Three months ago in this column, I took the Obama administration to task for announcing that vast tracts of seabed were being opened to oil and gas exploration and exploitation. It turns out that the administration’s timing could not have been worse. The oil spill in the Gulf has highlighted in a stark and graphic fashion one of the many ways that our dependence on fossil fuels is dangerous.
The image that keeps going through my mind is kids playing with matches. We’ve unleashed forces that we don’t completely understand and can’t control. The marine life, the coasts, the wetlands, and the people who live in that biologically rich area will pay the price for our carelessness for decades to come.
It doesn’t have to be this way. As I said last time, we at the Schatz Center firmly believe we can replace a large portion of our fossil fuel use with renewable energy. We will have to pay more for energy but ask the people in the Gulf region how much they’re paying right now. Which cost is higher?
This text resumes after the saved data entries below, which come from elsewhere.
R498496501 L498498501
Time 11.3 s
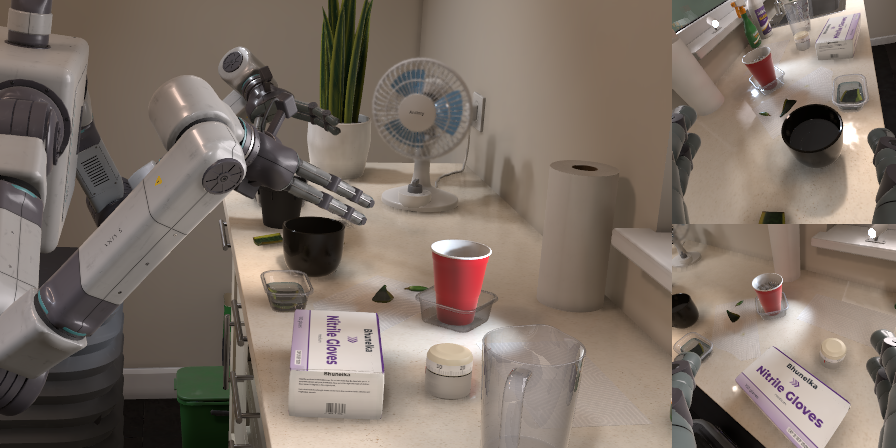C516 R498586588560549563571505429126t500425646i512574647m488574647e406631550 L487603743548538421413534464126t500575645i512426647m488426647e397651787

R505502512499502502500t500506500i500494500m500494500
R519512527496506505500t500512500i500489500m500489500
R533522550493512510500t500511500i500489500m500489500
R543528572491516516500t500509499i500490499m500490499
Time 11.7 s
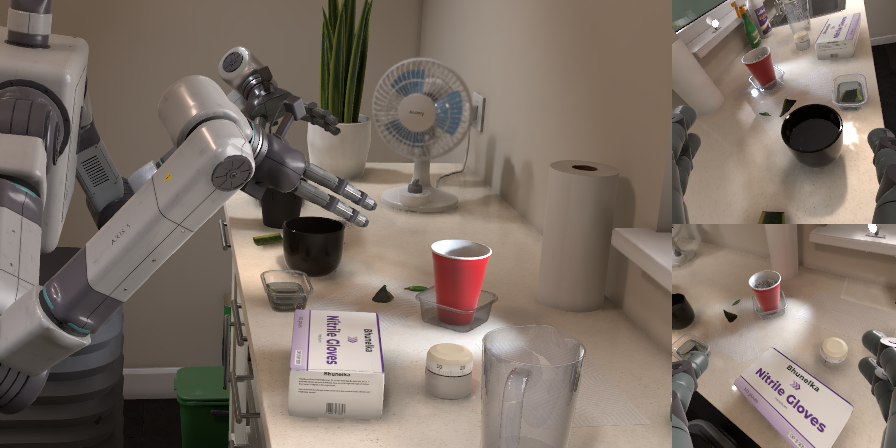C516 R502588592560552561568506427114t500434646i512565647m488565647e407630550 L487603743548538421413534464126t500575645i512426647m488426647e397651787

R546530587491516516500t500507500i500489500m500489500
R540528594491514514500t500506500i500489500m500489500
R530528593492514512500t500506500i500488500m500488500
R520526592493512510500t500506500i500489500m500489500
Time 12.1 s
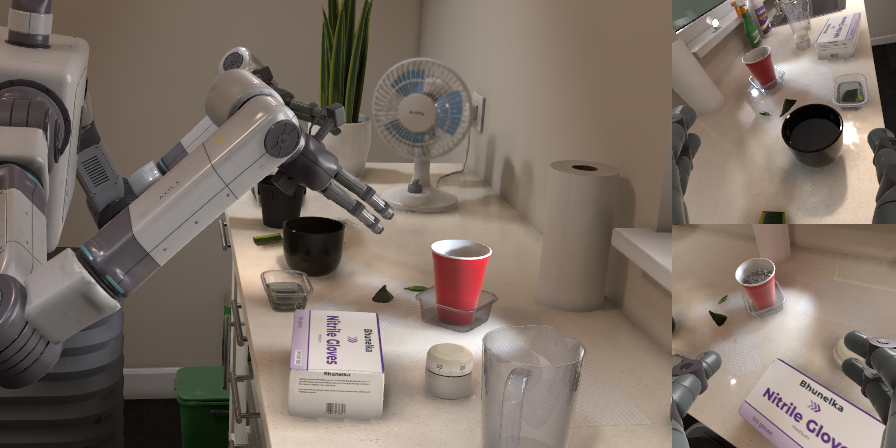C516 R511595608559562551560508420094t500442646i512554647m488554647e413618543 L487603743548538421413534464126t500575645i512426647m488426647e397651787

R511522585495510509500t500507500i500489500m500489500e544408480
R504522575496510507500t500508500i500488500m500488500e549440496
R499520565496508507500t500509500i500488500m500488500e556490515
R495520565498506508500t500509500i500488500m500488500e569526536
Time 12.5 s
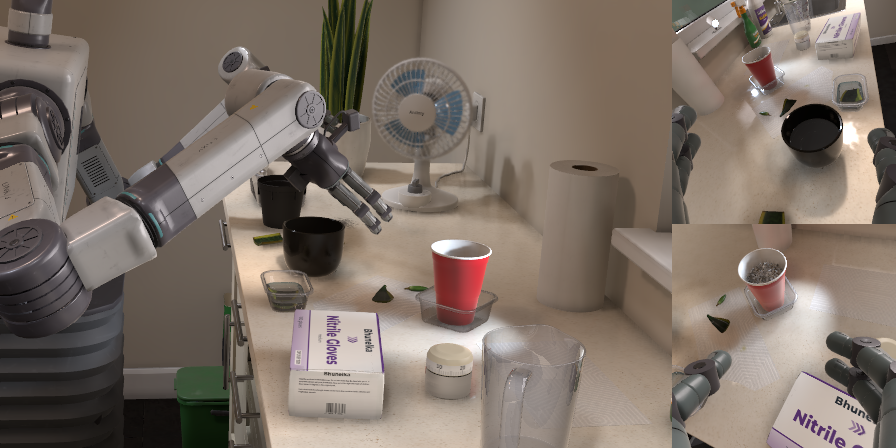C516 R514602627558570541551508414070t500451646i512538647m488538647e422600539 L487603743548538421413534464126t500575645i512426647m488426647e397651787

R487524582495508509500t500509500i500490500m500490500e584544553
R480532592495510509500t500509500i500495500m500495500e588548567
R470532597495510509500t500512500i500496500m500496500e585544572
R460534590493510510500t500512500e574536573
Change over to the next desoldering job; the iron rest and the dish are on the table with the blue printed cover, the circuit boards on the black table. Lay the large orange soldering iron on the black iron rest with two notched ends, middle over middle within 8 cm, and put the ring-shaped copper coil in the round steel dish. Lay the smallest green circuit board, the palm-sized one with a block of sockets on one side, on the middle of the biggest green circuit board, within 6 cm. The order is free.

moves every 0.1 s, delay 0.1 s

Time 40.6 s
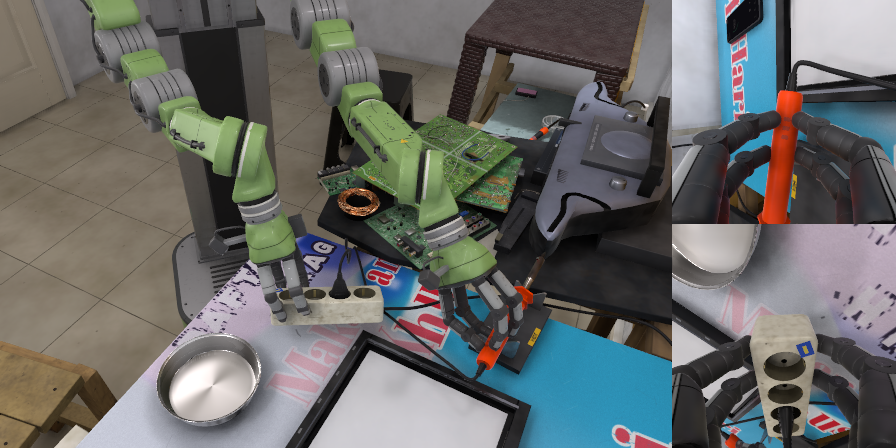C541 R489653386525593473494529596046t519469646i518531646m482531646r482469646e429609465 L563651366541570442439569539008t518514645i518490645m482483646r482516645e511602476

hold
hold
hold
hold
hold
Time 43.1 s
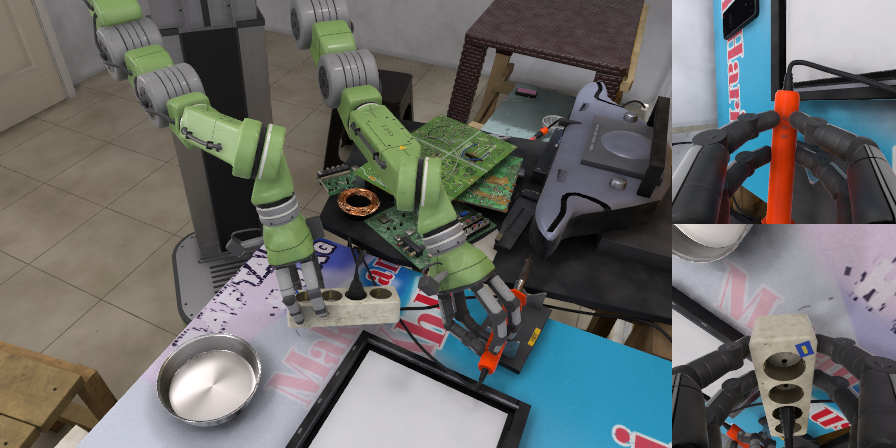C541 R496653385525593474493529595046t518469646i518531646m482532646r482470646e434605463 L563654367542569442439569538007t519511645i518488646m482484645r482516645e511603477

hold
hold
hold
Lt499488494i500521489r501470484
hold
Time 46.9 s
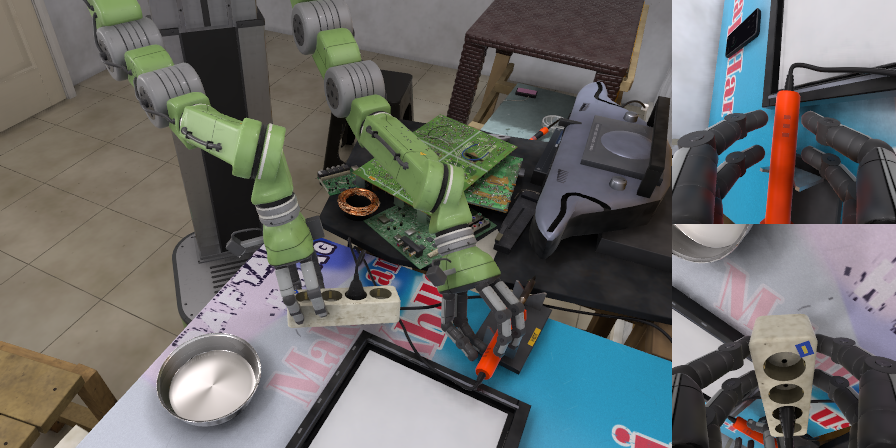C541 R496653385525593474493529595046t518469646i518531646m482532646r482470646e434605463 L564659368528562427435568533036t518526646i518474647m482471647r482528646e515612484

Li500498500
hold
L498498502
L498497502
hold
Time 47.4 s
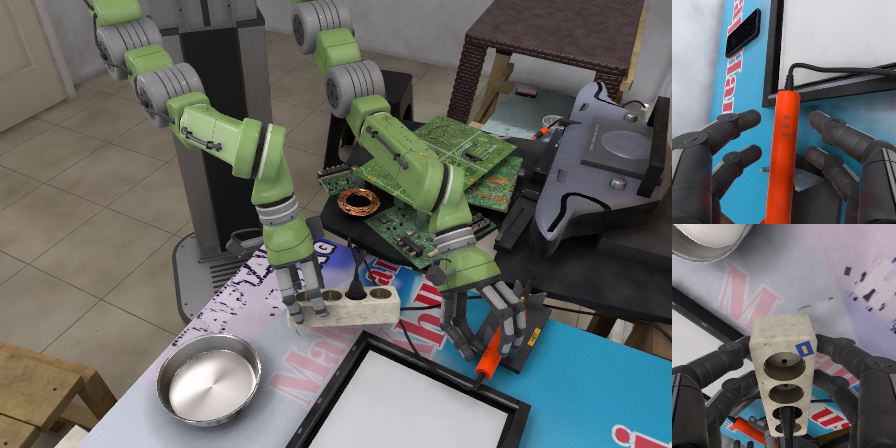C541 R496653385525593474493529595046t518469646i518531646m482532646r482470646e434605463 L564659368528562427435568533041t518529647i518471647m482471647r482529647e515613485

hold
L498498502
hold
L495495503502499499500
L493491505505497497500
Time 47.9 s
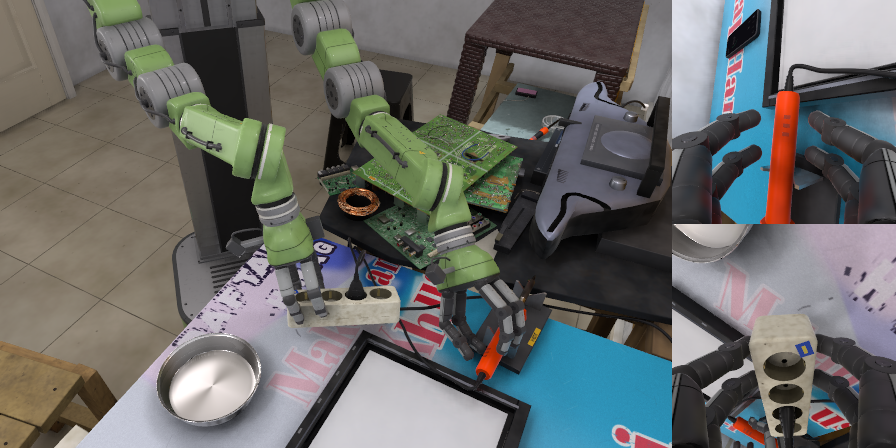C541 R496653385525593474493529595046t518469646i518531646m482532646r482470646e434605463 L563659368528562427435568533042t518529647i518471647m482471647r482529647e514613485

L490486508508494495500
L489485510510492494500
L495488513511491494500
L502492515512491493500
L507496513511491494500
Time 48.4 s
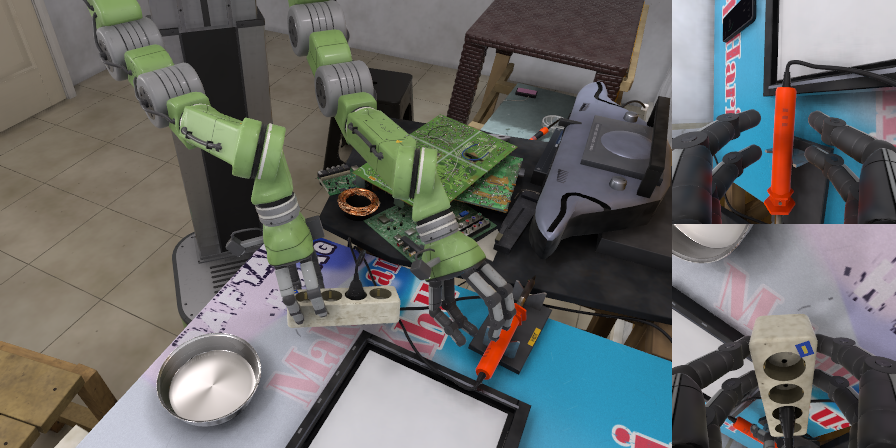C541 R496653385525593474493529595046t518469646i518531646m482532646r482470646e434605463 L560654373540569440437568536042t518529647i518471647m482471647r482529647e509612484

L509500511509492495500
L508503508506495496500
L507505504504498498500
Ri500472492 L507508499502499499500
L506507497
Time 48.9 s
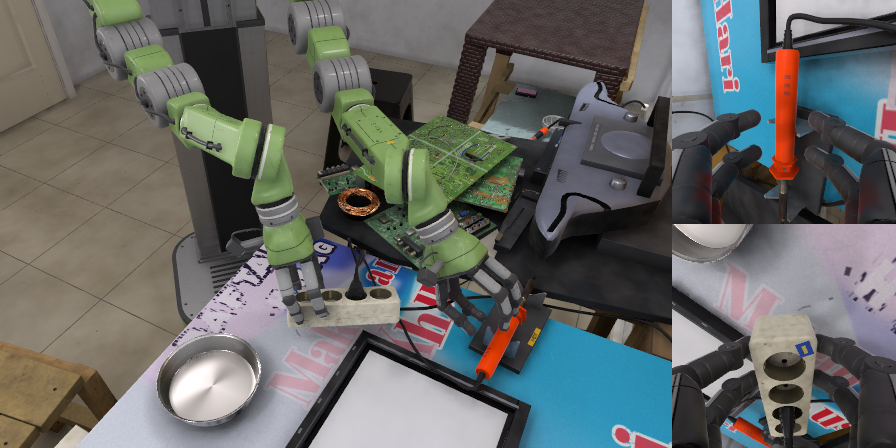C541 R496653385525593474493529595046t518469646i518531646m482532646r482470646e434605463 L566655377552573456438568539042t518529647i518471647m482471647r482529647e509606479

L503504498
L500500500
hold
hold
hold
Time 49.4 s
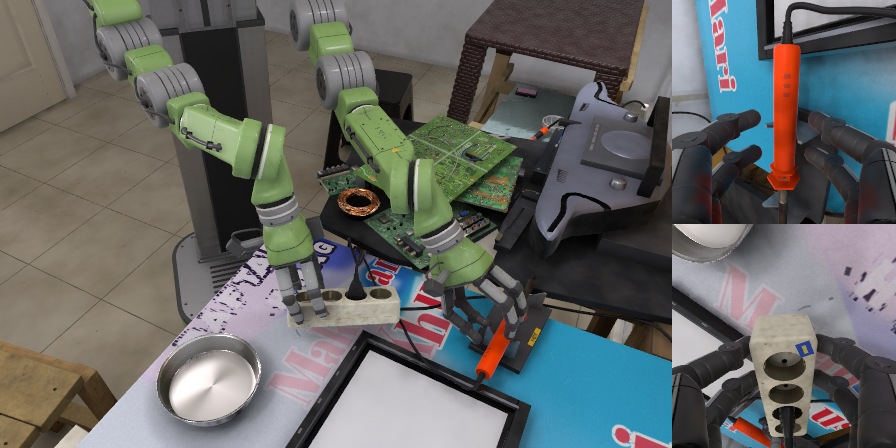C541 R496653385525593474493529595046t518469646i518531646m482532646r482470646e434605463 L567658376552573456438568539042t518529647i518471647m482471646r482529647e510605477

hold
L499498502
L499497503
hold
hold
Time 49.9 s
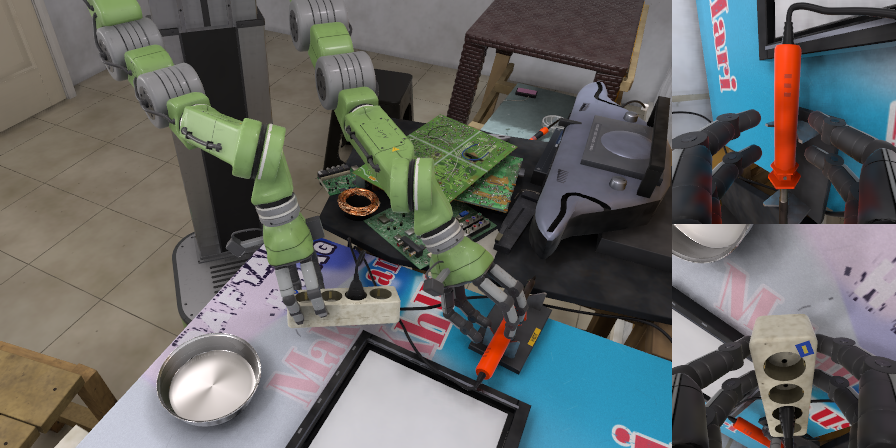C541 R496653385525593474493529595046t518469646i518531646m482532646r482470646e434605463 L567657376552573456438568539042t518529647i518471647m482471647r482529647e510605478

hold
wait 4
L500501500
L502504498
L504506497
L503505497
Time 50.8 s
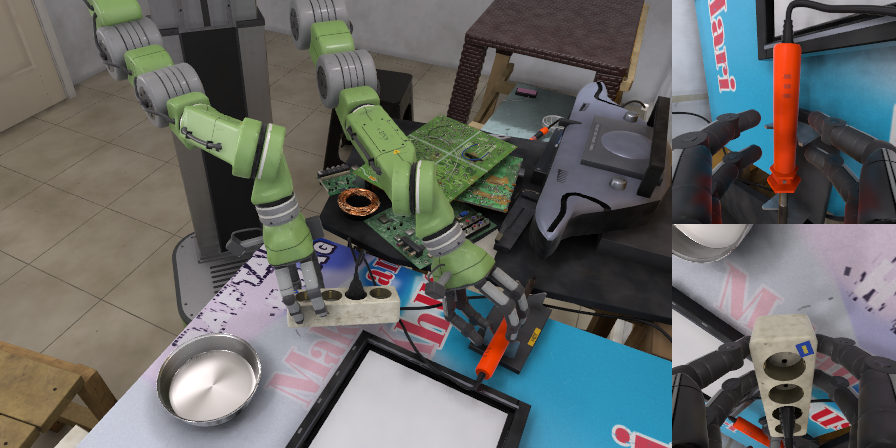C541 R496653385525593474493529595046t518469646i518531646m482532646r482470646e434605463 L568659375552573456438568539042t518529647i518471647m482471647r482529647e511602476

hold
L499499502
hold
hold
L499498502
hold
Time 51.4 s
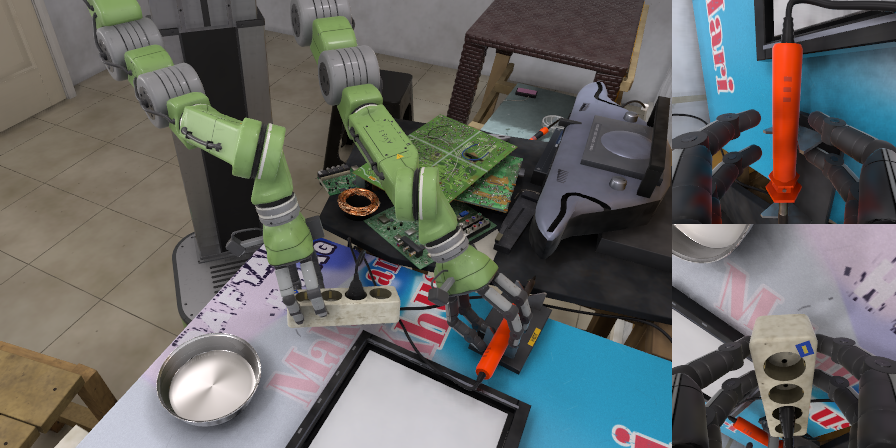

In this issue, we highlight some of our efforts to get to that renewable energy future we need. Ruben Garcia reports on our collaboration with colleagues at the Group for Appropriate Rural Technology in Mexico. Omar, Victor, and Ilse visited for a couple of days and helped us build their famous Patsari cookstove here at SERC. We had great fun working together, built a great looking stove, and hope that this will lead to a continuing partnership to improve the efficiency of cookstoves. Also in this issue, Colin Sheppard reports on the beginning of a wave modeling study to support the development of PG&E’s WaveConnectTM project. The wave energy resource off the Humboldt County coast is enormous and this work and PG&E’s project are a start down the road of tapping that large resource. And James Apple describes the GridShare project that will provide smart grid devices to a village in Bhutan to alleviate the problem of frequent brownouts in their hydroelectric power system. James and his student colleagues won their award at a competition in Washington DC as part of EPA’s People, Prosperity, and the Planet program. Congratulations to the students and their mentor, SERC co- director Arne Jacobson. James, Meg Harper, and Chhimi Dorji, HSU grad student and Bhutan native, will travel to Bhutan soon to begin work there.
Best wishes to all our readers for a fun and relaxing summer.